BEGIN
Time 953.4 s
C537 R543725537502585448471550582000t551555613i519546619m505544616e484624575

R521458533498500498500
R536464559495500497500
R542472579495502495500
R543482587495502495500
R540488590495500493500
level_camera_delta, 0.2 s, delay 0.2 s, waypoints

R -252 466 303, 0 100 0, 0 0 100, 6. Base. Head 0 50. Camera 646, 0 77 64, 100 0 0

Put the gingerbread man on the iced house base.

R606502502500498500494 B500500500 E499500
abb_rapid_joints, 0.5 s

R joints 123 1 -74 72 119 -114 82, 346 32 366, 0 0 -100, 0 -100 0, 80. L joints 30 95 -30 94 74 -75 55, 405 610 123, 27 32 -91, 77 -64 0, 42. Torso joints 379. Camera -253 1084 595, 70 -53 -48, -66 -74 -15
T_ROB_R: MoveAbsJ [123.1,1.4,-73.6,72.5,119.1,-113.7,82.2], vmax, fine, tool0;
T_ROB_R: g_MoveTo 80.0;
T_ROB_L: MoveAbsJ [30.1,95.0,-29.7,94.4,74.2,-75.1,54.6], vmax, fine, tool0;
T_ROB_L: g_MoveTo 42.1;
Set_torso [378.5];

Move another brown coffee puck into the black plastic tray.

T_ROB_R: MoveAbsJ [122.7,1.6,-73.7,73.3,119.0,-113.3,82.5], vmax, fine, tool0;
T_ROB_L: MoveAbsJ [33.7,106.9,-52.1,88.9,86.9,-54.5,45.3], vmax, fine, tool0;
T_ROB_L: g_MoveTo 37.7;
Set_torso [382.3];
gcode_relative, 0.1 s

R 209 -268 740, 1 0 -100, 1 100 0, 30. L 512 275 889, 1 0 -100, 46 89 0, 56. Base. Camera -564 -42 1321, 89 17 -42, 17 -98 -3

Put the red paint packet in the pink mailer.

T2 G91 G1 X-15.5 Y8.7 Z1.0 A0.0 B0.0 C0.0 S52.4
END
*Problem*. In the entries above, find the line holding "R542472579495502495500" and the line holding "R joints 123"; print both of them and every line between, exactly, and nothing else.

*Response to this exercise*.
R542472579495502495500
R543482587495502495500
R540488590495500493500
level_camera_delta, 0.2 s, delay 0.2 s, waypoints

R -252 466 303, 0 100 0, 0 0 100, 6. Base. Head 0 50. Camera 646, 0 77 64, 100 0 0

Put the gingerbread man on the iced house base.

R606502502500498500494 B500500500 E499500
abb_rapid_joints, 0.5 s

R joints 123 1 -74 72 119 -114 82, 346 32 366, 0 0 -100, 0 -100 0, 80. L joints 30 95 -30 94 74 -75 55, 405 610 123, 27 32 -91, 77 -64 0, 42. Torso joints 379. Camera -253 1084 595, 70 -53 -48, -66 -74 -15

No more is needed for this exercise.